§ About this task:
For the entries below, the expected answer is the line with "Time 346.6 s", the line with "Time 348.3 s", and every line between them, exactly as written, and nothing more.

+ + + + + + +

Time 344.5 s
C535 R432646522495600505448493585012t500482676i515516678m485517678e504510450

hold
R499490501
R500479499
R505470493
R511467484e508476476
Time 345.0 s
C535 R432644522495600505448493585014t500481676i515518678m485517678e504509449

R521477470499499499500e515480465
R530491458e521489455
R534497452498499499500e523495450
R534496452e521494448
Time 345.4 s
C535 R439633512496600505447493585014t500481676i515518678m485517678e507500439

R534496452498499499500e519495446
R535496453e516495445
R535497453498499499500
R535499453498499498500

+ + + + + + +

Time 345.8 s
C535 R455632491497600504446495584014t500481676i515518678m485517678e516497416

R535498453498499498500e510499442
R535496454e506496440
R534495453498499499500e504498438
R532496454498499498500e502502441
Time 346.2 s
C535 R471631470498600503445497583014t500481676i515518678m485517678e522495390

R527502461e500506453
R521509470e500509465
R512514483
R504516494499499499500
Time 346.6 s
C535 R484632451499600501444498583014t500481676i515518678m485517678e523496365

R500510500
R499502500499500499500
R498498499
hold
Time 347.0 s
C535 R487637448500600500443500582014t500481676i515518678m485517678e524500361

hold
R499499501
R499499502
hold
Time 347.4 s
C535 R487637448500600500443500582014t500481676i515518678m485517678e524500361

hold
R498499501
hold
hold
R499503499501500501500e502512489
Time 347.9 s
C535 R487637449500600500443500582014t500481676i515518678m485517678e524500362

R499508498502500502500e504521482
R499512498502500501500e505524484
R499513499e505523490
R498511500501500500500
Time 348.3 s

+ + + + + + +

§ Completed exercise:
Time 346.6 s
C535 R484632451499600501444498583014t500481676i515518678m485517678e523496365

R500510500
R499502500499500499500
R498498499
hold
Time 347.0 s
C535 R487637448500600500443500582014t500481676i515518678m485517678e524500361

hold
R499499501
R499499502
hold
Time 347.4 s
C535 R487637448500600500443500582014t500481676i515518678m485517678e524500361

hold
R498499501
hold
hold
R499503499501500501500e502512489
Time 347.9 s
C535 R487637449500600500443500582014t500481676i515518678m485517678e524500362

R499508498502500502500e504521482
R499512498502500501500e505524484
R499513499e505523490
R498511500501500500500
Time 348.3 s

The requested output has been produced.